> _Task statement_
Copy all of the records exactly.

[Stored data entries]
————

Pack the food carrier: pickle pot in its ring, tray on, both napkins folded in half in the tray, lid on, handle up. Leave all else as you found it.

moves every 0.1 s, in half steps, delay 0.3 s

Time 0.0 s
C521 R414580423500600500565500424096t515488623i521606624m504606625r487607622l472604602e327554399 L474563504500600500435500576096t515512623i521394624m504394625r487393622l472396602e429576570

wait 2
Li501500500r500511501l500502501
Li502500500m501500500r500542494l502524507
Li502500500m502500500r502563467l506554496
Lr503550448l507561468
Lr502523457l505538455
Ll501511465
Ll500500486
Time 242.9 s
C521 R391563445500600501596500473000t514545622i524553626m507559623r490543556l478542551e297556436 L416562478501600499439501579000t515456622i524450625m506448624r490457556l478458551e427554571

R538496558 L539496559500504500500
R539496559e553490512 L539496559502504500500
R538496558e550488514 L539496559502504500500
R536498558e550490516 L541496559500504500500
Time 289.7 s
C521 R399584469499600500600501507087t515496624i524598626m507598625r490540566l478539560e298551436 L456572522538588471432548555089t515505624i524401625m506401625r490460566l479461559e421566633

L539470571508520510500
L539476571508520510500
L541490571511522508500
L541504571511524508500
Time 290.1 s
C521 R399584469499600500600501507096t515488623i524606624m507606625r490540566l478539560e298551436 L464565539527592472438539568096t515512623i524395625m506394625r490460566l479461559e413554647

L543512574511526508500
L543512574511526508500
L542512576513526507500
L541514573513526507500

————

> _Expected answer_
Pack the food carrier: pickle pot in its ring, tray on, both napkins folded in half in the tray, lid on, handle up. Leave all else as you found it.

moves every 0.1 s, in half steps, delay 0.3 s

Time 0.0 s
C521 R414580423500600500565500424096t515488623i521606624m504606625r487607622l472604602e327554399 L474563504500600500435500576096t515512623i521394624m504394625r487393622l472396602e429576570

wait 2
Li501500500r500511501l500502501
Li502500500m501500500r500542494l502524507
Li502500500m502500500r502563467l506554496
Lr503550448l507561468
Lr502523457l505538455
Ll501511465
Ll500500486
Time 242.9 s
C521 R391563445500600501596500473000t514545622i524553626m507559623r490543556l478542551e297556436 L416562478501600499439501579000t515456622i524450625m506448624r490457556l478458551e427554571

R538496558 L539496559500504500500
R539496559e553490512 L539496559502504500500
R538496558e550488514 L539496559502504500500
R536498558e550490516 L541496559500504500500
Time 289.7 s
C521 R399584469499600500600501507087t515496624i524598626m507598625r490540566l478539560e298551436 L456572522538588471432548555089t515505624i524401625m506401625r490460566l479461559e421566633

L539470571508520510500
L539476571508520510500
L541490571511522508500
L541504571511524508500
Time 290.1 s
C521 R399584469499600500600501507096t515488623i524606624m507606625r490540566l478539560e298551436 L464565539527592472438539568096t515512623i524395625m506394625r490460566l479461559e413554647

L543512574511526508500
L543512574511526508500
L542512576513526507500
L541514573513526507500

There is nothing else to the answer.